Lynn Bufka, senior director of practice transformation and quality for the American Psychological Association, says we shouldn’t blame ourselves.
“This is not a problem about you or directed at you but a systemic problem,” she says. “While that likely doesn’t lower frustration, it may make it feel less personal and easier to handle emotionally.”
It helps to take a step back, Post says. “Understanding your stress — the things you have control over and the things you don’t have control over — is not a bad place to start,” she says.
Logistical nightmares have been reported across the country. Here in Maryland, the state expanded eligibility and added vaccination sites without having enough vaccine to cover them, and state officials have offered conflicting and confusing advice about who can get it, and how. When asked recently whether people should join multiple vaccine waiting lists, for example, the state’s acting health secretary replied: “I’d have to think about that question.”
Wait lists? I wasn’t even aware that there were actual wait lists. If I had, I’d be on every one. Maybe he’s referring to the “interest” forms and alerts available from hospitals — I’ve signed up for those.
Further exacerbating the situation, the county sent residents a recent email declaring that just because the state allows people in lower tiers to get vaccinated, “that doesn’t mean that every county is able to do that.” And no one really knows whether it’s okay to cross county lines to get vaccinated. One county might encourage its residents to go elsewhere, while the counties they go to are cracking down on the practice and sending them home.
In short, it has been a challenge trying to figure out the system, including how policies compare between state and county, and especially how Montgomery decides who gets a coveted email invitation to make an appointment. I know health officials are targeting harder hit communities first, and they should. It’s important to reach them, and they deserve priority, no question.
But it galls me to hear that a local group of youthful-looking massage therapists sent clients a cheery “Celebrate with us” email about getting their vaccinations as health-care providers, hardly the same as doctors and nurses who care for covid-19 patients, or, for that matter, first responders, teachers, grocery workers and meatpackers. Respiratory therapists, yes. Massage therapists, no.
And there’s Facebook envy, when friends brag about their effortless vaccination experiences. I am happy for them. At the same time, I want to (figuratively) punch them in the face. And, of course, I feel guilty about that.
“This is completely understandable jealousy,” Stolow says. “We’ve all put so much pressure on the meaning of this vaccine. For many, it symbolizes safety, freedom, a return to normalcy, seeing friends, visiting, family and travel. And it’s understandable to want all of that. That’s what we all want.”
On top of all this, there are always those who try to circumvent the system — wealthy Whites who show up in minority neighborhood clinics, for example — or the eligible Bethesda couple who had the wherewithal to drive to another state to get vaccinated. Even people in lower tiers are grabbing appointments, only to be turned away, which is the right thing to do. Nevertheless, they have taken a space away from people like me.

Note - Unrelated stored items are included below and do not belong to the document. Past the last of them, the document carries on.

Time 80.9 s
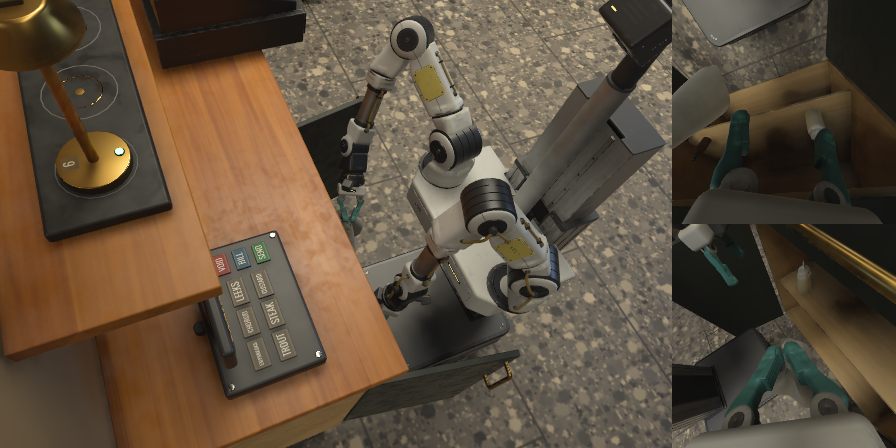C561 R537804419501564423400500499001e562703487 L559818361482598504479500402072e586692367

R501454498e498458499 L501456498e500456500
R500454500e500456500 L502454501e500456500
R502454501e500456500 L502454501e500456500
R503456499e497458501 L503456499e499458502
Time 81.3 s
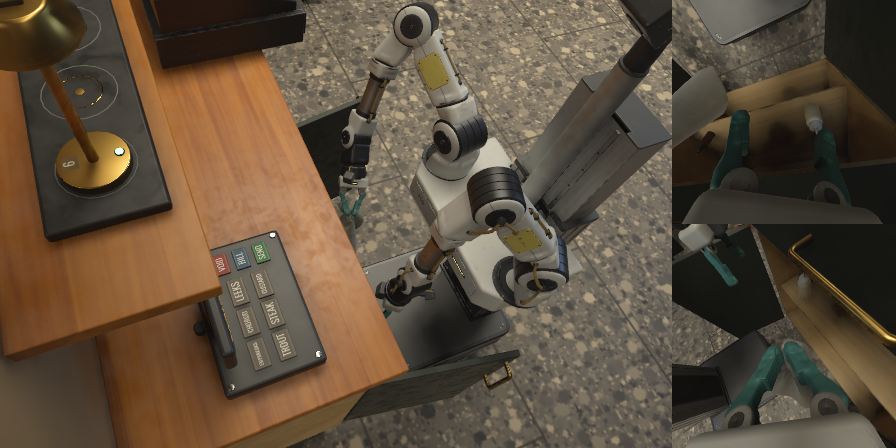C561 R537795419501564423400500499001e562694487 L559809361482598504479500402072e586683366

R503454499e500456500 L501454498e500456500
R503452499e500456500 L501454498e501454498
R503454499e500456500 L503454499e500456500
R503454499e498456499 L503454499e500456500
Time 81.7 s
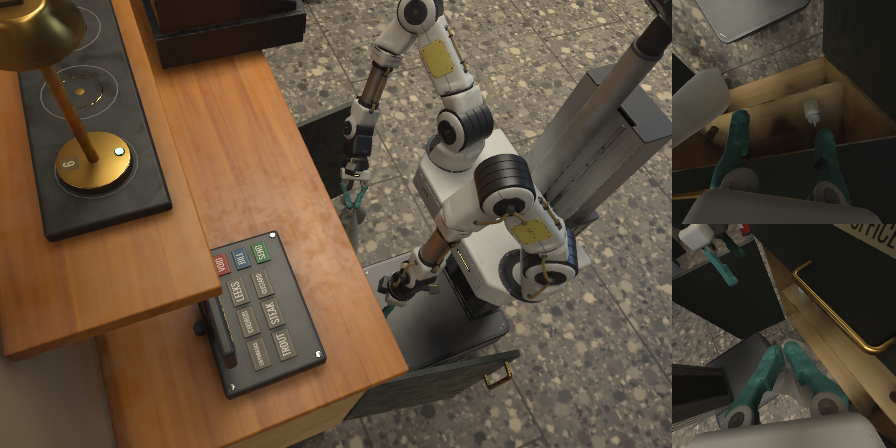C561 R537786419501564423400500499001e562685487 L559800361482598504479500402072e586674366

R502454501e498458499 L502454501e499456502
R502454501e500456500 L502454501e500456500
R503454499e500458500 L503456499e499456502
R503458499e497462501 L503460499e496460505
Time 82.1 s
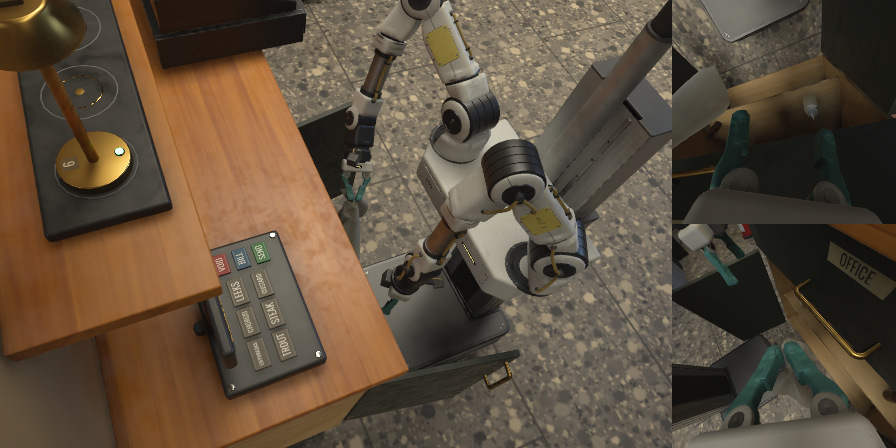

There is no central registry in Maryland, just a hodgepodge of sites that are difficult to navigate, even for those who are computer savvy and nimble. Moreover, it doesn’t help to hear the governor and federal public health officials implore people to get vaccinated as quickly as possible. I know there are resistant populations who need convincing. But the rest of us are trying. And we are hurting.
Yes, I’ve heard the advice to take a break from social media and set aside only one part of the day to wrestle with the websites. I’m trying to focus on the future, and the prospect of a summer reunion in the country with my kids, provided all of us have been vaccinated. But it seems so far away.
“Take a deep breath and acknowledge that it’s going to take some time,” Stolow says. “This is the first vaccine rollout of its kind. We’re building the plane as we’re flying it.”
Maybe. But right now all I want to know is when my turn will come. I don’t want to jump the line. I just want to be on it.